Estudantes marcam presença em Conselho de Representantes e fortalecem a luta do Sintep-MT


A vivência contribuiu para que as alunas pudessem conhecer o trabalho de luta coletiva do sindicato, e compreender o cenário por trás da realidade dentro da escola.

Publicado: 28/05/2026 15:45 | Última modificação: 28/05/2026 15:45

Escrito por: Lina Obaid

Sintep-MT/Francisco Alves
À esquerda, professora Cleonice, junto das estudantes de Nortelândia que acompanharam os movimentos do Sintep-MT de perto.

Um projeto criado pela subsede do Sindicato dos Trabalhadores no Ensino Público de Mato Grosso (Sintep-MT) em Nortelândia - que integra estudantes da rede pública à realidade de luta dos profissionais, levou três estudantes para participar do Conselho de Representantes da entidade e do ato unificado nesta semana.

A presidenta da subsede do Sintep-MT em Nortelândia, Cleonice Maria Gomes, explica que o projeto surgiu da necessidade que os estudantes da rede pública compreendam mais de perto a realidade de professores e funcionários e construam um pensamento crítico com relação ao panorama da educação pública no estado, no qual eles também estão incluídos e são tão prejudicados quanto nós trabalhadores.

“É preciso que eles compreendam o lado da angústia, daquilo que a gente busca, o porquê que a gente vem aqui, o porquê que a gente briga, paralisa, o porquê fazemos greve e todo o cenário político por trás dos atos e movimentos de luta e resistência dos profissionais da educação, por meio do Sindicato”, explicou a dirigente.

Ana Júlia Jesus Martins, de 17 anos, explica que acompanhar o Conselho de Representantes – pela primeira vez – despertou nela o senso de pertencimento junto aos professores e funcionários da escola.

“Eu decidi participar desse movimento [o Conselho] porque tive o discernimento de que é um movimento muito especial e importante par todos que trabalham na escola.

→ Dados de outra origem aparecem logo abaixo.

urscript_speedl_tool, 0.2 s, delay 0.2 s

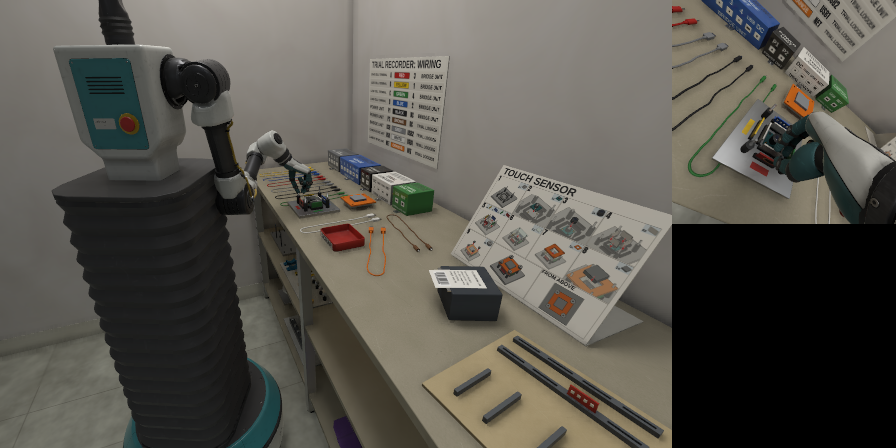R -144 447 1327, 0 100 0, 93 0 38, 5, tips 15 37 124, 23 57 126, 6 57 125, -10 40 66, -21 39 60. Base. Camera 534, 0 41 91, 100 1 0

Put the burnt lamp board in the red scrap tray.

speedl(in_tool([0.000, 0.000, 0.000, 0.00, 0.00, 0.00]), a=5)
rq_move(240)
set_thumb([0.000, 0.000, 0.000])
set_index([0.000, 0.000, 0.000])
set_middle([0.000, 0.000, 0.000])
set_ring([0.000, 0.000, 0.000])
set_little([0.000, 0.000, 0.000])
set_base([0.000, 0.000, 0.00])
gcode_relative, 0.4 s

É de suma importância esse tipo de evento, onde se discutem as pautas importantes para a educação, porque se os professores, que são servidores ficarem calados e não correrem atrás de seus direitos, vai continuar a mesma coisa, o governador não vai fazer nada, não vai agregar, não vai solucionar os problemas que eles estão enfrentando diariamente”, destacou.

Ao centro da imagem, as 3 estudantes, atentas à dinâmica da direção do Sintep-MT, durante o Conselho de Representantes. 

A percepção da realidade do chão da escola e as pressões do governo também são percebidas quando a estudante cita o Grêmio Estudantil como mais uma extensão do governo, comandada pela Seduc. “Dentro da escola o Grêmio não tem poder nenhum. Pode falar, pode ter reunião de Grêmio com o Estado todo, mas se eles não dão autonomia nem para o aluno, imagine para o professor falar”.

Já a Mariana Kélvia do Nascimento da Silva, levantou a consciência sobre a pauta da militarização escolar, onde expressa sua indignação.

“Eu já estudei numa escola militar, e hoje que estou em escola comum percebo que não existe diferença entre os dois modelos. Então, acho E acho esta inclusão dos militares nas escolas muito injusta [com os educadores], porque a única coisa que eles [militares] fazem na escola é se apresentar para os professores e cuidar do pátio. E ganham bem mais do que o professor, que estudou e se preparou pra lecionar”, enfatizou.

Outro ponto importante levantado pela estudante é sobre o adoecimento de docentes e demais profissionais.

“A minha mãe é professora e eu vi ela ficar doente, com complicações na cabeça, dando aula no estado e no município, então eu sei exatamente como os professores da rede pública sofrem diante das pressões e condições indignas de trabalho que o governo impõe”, explicou.
O apostilamento e excesso de conteúdos ‘paralelos’ à grade curricular também são percebidos nitidamente no ambi3ente escolar, conforme explica a estudante Rainara Paulina Rotalima Marques.

“Nós estamos ficando sobrecarregados também de tanta plataforma, às vezes eles [Seduc] mandam um monte de conteúdo e a gente não consegue acompanhar, porque demora até a gente entender, e infelizmente, o professor tem que seguir isso que não agrega em nada, pelo contrário, é tanta coisa a gente fazer, para a gente fazer que não conseguimos nem estudar para provas mais, e principalmente pro Enem que é uma prova importante pra nós do ensino médio”, pontuou.